The Iraqi government has set aside $1.5 billion for military sales. “They're now beginning to engage us with the desire to purchase and procure more modern weaponry,” Dempsey said. “In particular they're immediately interested in U.S. personal weapons – that's rifles and machine guns and such.”
Multinational Forces Iraq officials in Baghdad said the coalition training teams now embedded with all Iraqi units will concentrate on teaching Iraqi commanders and staffs how to plan and execute operations, how to gather intelligence and then act upon it, and how to direct units in the field, they said.
The Iraqis will also concentrate on cooperation between the ministry of defense and the interior, officials said.
The size and composition of the coalition embedded training teams will probably change, Dempsey said.

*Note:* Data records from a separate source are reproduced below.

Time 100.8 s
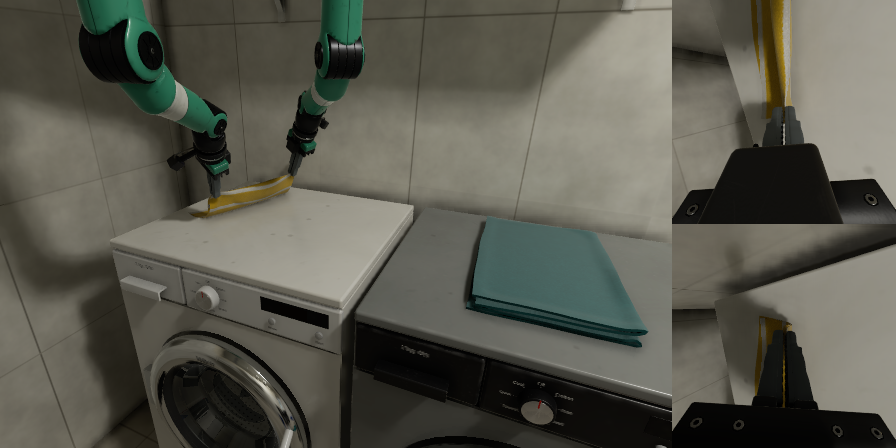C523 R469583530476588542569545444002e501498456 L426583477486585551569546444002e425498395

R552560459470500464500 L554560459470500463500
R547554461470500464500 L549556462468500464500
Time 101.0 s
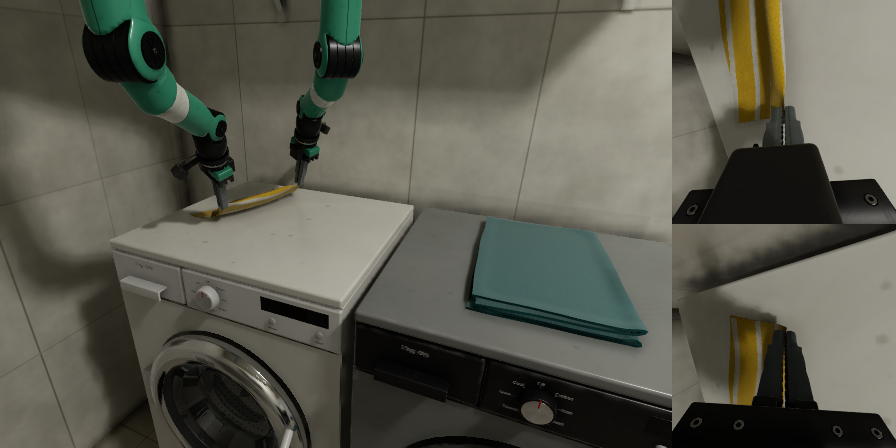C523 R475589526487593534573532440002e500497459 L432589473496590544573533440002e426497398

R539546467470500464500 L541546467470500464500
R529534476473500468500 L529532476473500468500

“I think that growing the size of the transition teams makes a great deal of sense, and also changing their composition,” he said. “If you think about it, when we started down this path of embedding transition teams, the Iraqi security forces were not very well developed, and so we had kind of a minimal approach to the embedded transition teams and we maximized the approach of having a partner unit with it.
“Now the Iraqi forces are becoming more capable, and it's my view, and I think it will be our view, that we should probably at this time reverse the paradigm,” he continued. “We should enhance the transition teams and minimize our partnership with them so that they get used to standing on their own. And I think that's where we're headed.”